Add a application.properties
file, under the src/main/resources
directory, to enable and configure the OpenAi chat model:
spring.ai.azure.openai.api-key=YOUR_API_KEY
spring.ai.azure.openai.endpoint=YOUR_ENDPOINT
spring.ai.azure.openai.chat.options.deployment-name=gpt-4o
spring.ai.azure.openai.chat.options.temperature=0.7
replace the api-key and endpoint with your Azure OpenAI credentials.
|
This will create a AzureOpenAiChatModel
implementation that you can inject into your class.
Here is an example of a simple @Controller
class that uses the chat model for text generations.
@RestController
public class ChatController {
private final AzureOpenAiChatModel chatModel;
@Autowired
public ChatController(AzureOpenAiChatModel chatModel) {
this.chatModel = chatModel;
}
@GetMapping("/ai/generate")
public Map generate(@RequestParam(value = "message", defaultValue = "Tell me a joke") String message) {
return Map.of("generation", this.chatModel.call(message));
}
@GetMapping("/ai/generateStream")
public Flux<ChatResponse> generateStream(@RequestParam(value = "message", defaultValue = "Tell me a joke") String message) {
Prompt prompt = new Prompt(new UserMessage(message));
return this.chatModel.stream(prompt);
}
}
Manual Configuration
The AzureOpenAiChatModel implements the ChatModel
and StreamingChatModel
and uses the Azure OpenAI Java Client.
To enable it, add the spring-ai-azure-openai
dependency to your project’s Maven pom.xml
file:
<dependency>
<groupId>org.springframework.ai</groupId>
<artifactId>spring-ai-azure-openai</artifactId>
</dependency>
or to your Gradle build.gradle
build file.
dependencies {
implementation 'org.springframework.ai:spring-ai-azure-openai'
}
Refer to the Dependency Management section to add the Spring AI BOM to your build file. |
The spring-ai-azure-openai dependency also provide the access to the AzureOpenAiChatModel . For more information about the AzureOpenAiChatModel refer to the Azure OpenAI Chat section.
|
Next, create an AzureOpenAiChatModel
instance and use it to generate text responses:
var openAIClient = new OpenAIClientBuilder()

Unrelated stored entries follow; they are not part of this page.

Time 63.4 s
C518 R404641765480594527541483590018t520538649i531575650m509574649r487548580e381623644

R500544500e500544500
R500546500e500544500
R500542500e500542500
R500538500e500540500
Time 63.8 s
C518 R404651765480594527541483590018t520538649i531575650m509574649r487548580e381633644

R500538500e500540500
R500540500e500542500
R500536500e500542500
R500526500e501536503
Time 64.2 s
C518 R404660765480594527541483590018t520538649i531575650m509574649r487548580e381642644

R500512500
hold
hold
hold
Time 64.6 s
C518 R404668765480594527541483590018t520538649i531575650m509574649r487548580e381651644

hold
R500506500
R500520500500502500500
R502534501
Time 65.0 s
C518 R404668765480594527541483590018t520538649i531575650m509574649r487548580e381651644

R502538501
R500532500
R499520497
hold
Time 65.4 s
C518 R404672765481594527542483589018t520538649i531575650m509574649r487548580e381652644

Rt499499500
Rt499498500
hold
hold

.credential(new AzureKeyCredential(System.getenv("AZURE_OPENAI_API_KEY")))
.endpoint(System.getenv("AZURE_OPENAI_ENDPOINT"))
.buildClient();
var openAIChatOptions = AzureOpenAiChatOptions.builder()

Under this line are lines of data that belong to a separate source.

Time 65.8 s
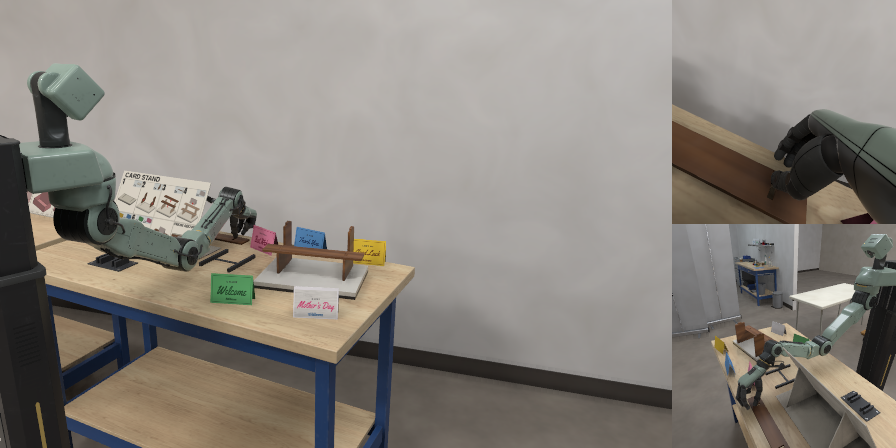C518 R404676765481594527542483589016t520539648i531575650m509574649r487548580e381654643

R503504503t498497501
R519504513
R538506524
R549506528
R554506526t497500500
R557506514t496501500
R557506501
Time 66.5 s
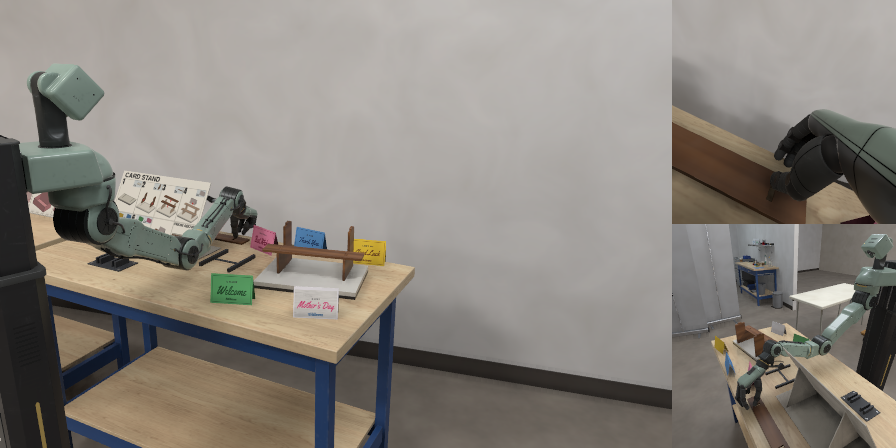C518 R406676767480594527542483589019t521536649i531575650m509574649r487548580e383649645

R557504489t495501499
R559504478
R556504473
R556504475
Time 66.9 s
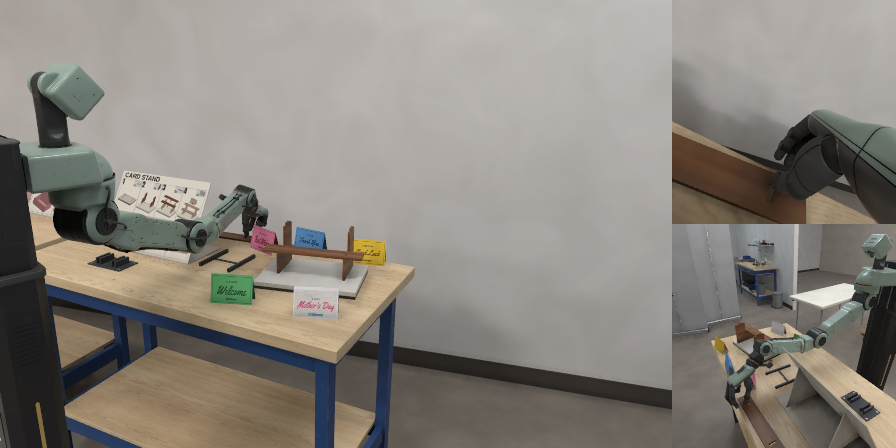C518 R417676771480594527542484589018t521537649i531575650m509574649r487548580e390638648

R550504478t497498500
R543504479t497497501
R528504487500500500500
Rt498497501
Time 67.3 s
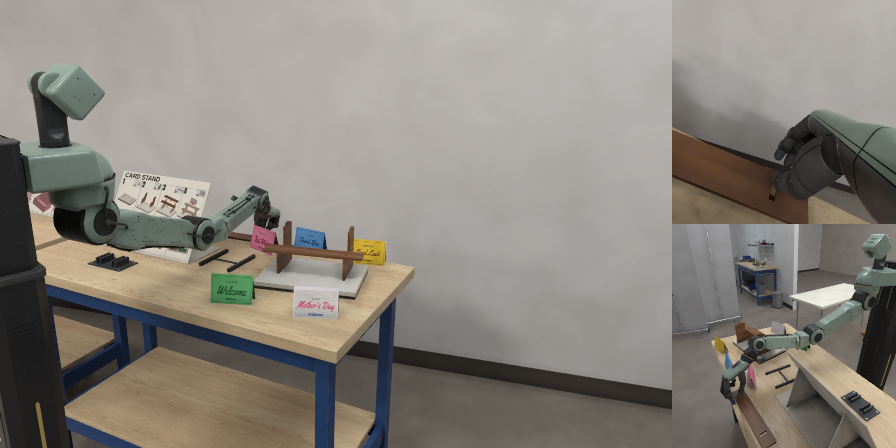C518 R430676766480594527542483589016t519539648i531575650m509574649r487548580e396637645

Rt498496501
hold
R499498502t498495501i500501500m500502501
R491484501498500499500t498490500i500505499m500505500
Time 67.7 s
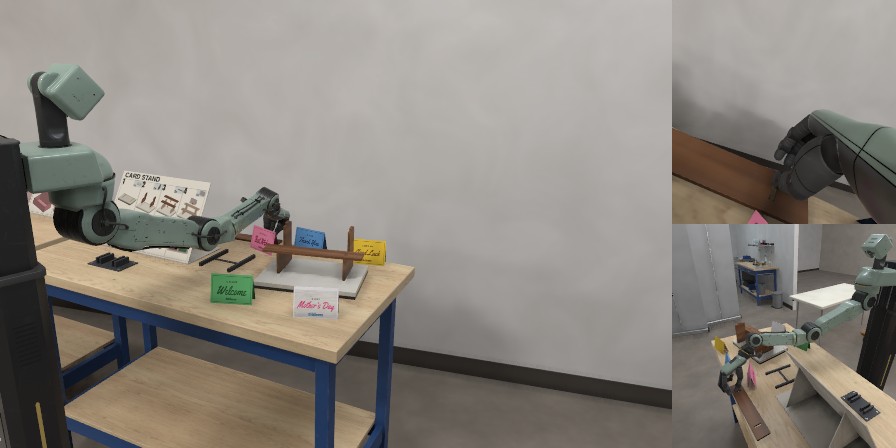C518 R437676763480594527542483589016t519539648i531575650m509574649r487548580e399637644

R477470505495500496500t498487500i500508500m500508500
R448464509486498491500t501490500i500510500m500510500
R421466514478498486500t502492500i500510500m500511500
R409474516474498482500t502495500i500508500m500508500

.withDeploymentName("gpt-4o")
.withTemperature(0.4)
.withMaxTokens(200)
.build();
var chatModel = new AzureOpenAiChatModel(this.openAIClient, this.openAIChatOptions);
ChatResponse response = this.chatModel.call(
new Prompt("Generate the names of 5 famous pirates."));
// Or with streaming responses
Flux<ChatResponse> response = this.chatModel.stream(
new Prompt("Generate the names of 5 famous pirates."));
the gpt-4o is actually the Deployment Name as presented in the Azure AI Portal.